When we got back home, Dee was still going on and on about the movie, so I stopped at the library after yoga one day and picked it up for her.

It’s three hours and 39 mins long and that is not counting from Judaism sprang the true religion that eventually begat the wonder that is democracy in the United States the greatest place on earth speech that de Mille gives before the film that prompted Dee to say,

“Just go to the menu and pick scene selection, Mom.”

As we watched the first night – and this was after a long day of training – I was reminded of all the times I must have watched this growing up because I easily recognized the bits that had been edited out for commercials when it ran on television. Usually it was Yul who got his lines cut, which is a shame because he is a hoot.

Last night we watched part two which is the boring “let my people go”. Heston is quite impressive with that one line. Unfortunately they gave him a lot of other things to angst about too that really slow the movie down and his Elvira hair distracted.

After boring us with Moses’s time in exile, it surprises me that de Mille skipped most of the plagues, but he’d chewed up over two hours by the time Moses sees the burning bush and returns to Egypt and there was still Passover and a sea to part. The music swells in awesomely in the sea sequence. Still makes me tingle a bit.

Anyway, the last plague is – of course – death to the first-born of Egypt which the Hebrews ride out in their blood stained mud huts – which in retrospect is appropriate because their God is murdering innocents in their name, so smearing them with blood fits.

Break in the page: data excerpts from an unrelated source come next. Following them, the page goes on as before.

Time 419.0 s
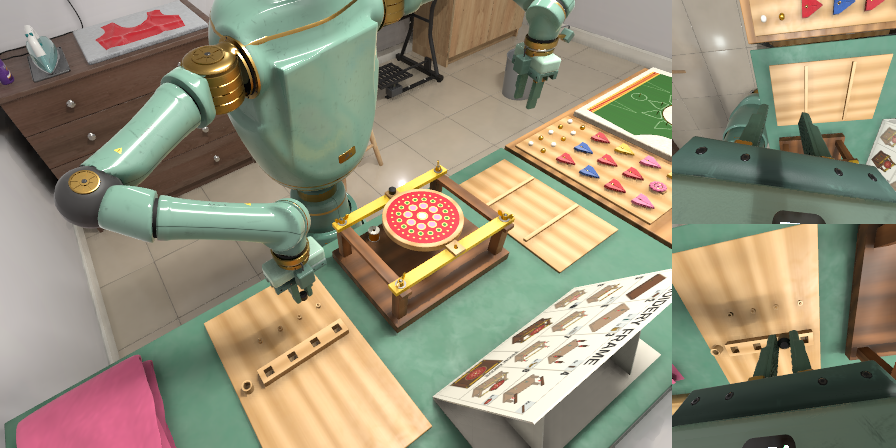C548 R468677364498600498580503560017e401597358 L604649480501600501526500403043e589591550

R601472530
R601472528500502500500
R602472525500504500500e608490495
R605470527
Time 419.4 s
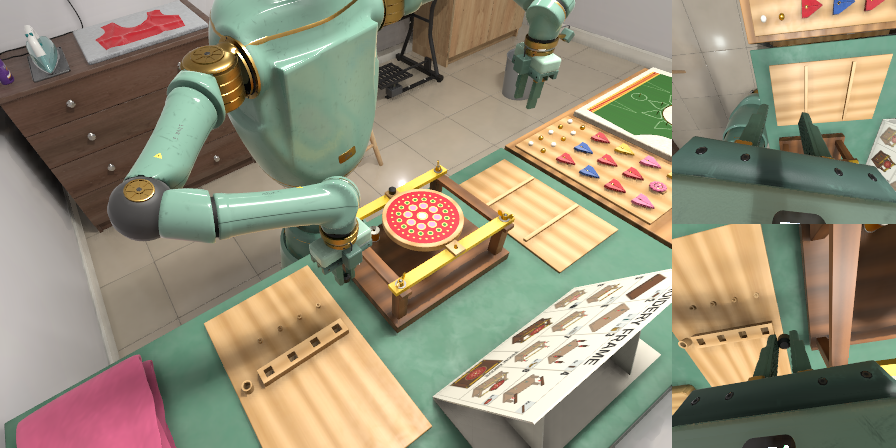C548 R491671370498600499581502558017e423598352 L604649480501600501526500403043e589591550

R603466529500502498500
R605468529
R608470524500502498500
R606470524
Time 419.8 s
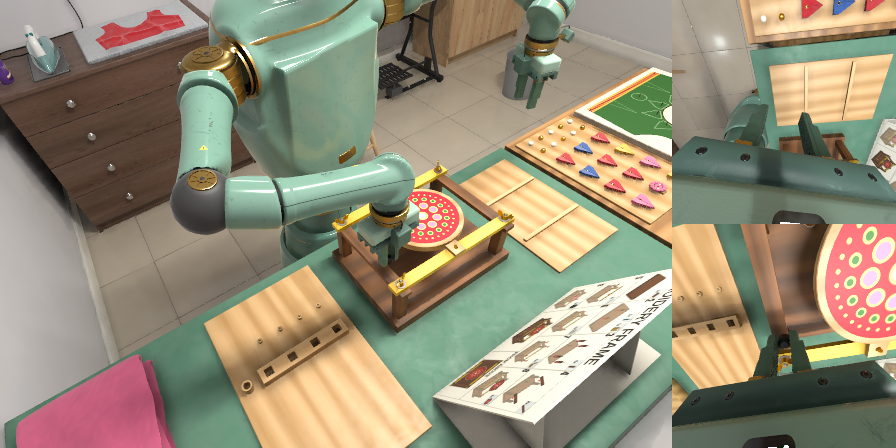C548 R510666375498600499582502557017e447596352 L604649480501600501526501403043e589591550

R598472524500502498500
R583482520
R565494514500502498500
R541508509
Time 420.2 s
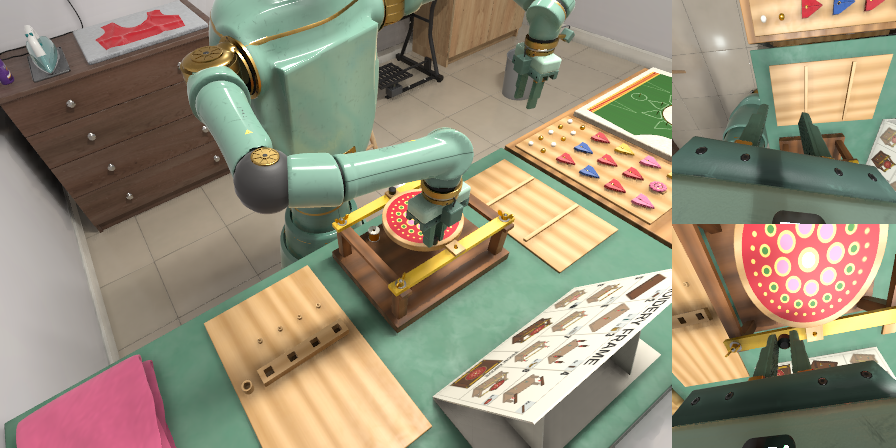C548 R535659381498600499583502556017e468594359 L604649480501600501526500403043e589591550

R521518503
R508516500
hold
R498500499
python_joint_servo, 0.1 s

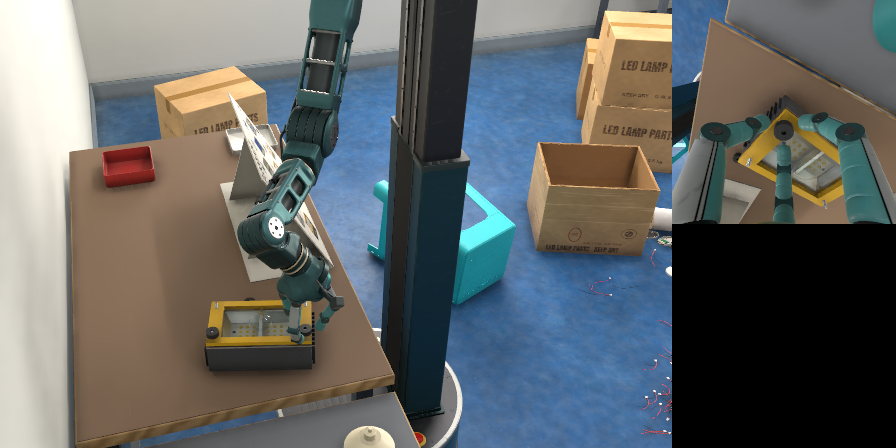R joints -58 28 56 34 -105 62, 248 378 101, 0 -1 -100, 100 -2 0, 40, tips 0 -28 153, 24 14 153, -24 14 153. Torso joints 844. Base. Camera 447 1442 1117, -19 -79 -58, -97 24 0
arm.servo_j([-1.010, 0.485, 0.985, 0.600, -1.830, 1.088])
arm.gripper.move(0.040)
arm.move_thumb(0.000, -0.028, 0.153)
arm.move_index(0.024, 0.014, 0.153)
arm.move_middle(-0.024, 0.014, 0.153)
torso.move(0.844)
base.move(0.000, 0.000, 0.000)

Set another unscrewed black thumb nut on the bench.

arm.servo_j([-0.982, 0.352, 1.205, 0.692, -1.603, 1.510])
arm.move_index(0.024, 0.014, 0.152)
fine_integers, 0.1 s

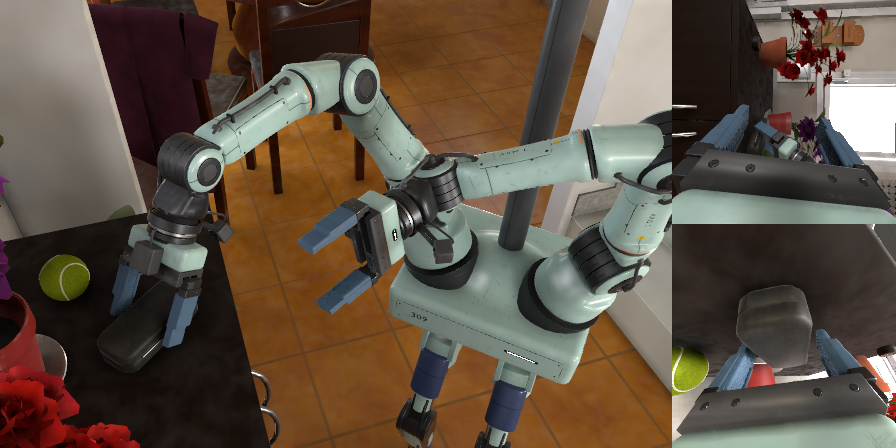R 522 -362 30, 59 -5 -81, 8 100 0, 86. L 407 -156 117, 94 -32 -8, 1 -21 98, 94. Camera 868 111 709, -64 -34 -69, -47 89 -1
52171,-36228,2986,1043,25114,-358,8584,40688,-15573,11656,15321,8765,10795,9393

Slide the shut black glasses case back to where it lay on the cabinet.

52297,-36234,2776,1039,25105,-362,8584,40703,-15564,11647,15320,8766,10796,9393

The superbly cheesy effect of the smoky hand of God, green and wispy, slithering across the moonlight sky before snaking to earth prompted me to think,

“Aw fuck, I forgot about the whole hand of God killing children thing.”

Dee was horrified.

“Why does God want to kill the little boy?”

Pharoah’s son –  if you know the story skip this – is of course smited by the hand of God to teach Pharoah a lesson. A lot of innocent children bite it in the Old Testament because God was, apparently, still working on his personal enlightenment. Perhaps he should have been paying more attention to the Asians because I believe they were busy coming up with what would the be basis for the Sutras and Buddhism. Although, if they had been God’s chosen, the concept of enlightenment might not have ever been discovered by humans at all.

When I was Dee’s age, I knew the story of Moses. The idea that God killed for no other reason than to teach lessons the hard way was not foreign to me and I was Catholic enough to accept this rather bloody-minded view that it was okay because it was God.

Dee has been deliberately distanced from Christianity in general. When Will died, I allowed her to believe in heaven and angels but I kept her ignorant of the hell and damnation component. Two reasons for that. First being that if she is going to believe in God in some fashion or other, I want her to do so without the fear factor. Too many people are religious for no other reason than they are afraid not to be and this, in my opinion, is the root cause of poor Christians. Second, there is no good reason to scare the crap out of children to promote blind obedience to any creed. That kind of nonsense is why Catholic priests were able to get away with abusing children and why Catholic schools were hotbeds of physical and emotional abuse as well.

“Baby, if there is a God, do you think he would kill little children?” I asked her.

“No,” she replied wide-eyed and very serious.

“Moses is a made up story. Churches used to tell horrible stories like this to scare people into believing and being good,” I said – and that’s about as age-appropriate simple as it gets.

“Why?”

“A very good question,” I said. “But I don’t know the answer.”

“God is a good person,” she assured me. “And Daddy Will and Grandpa live with him in heaven and do good things too.”

Seriously, can you wish more for your child than believing this?

But, naturally, the green glowing hand of God came back to slap me about a half hour after I’d put Dee in bed.

“Mom?’ came a plaintive wail from upstairs which I followed and discovered a wide-awake worried child at its tail.

“Can’t sleep?”

“It’s that hand of God,” she said.

Dang-it hand of God. Curse Cecil B. De Mille.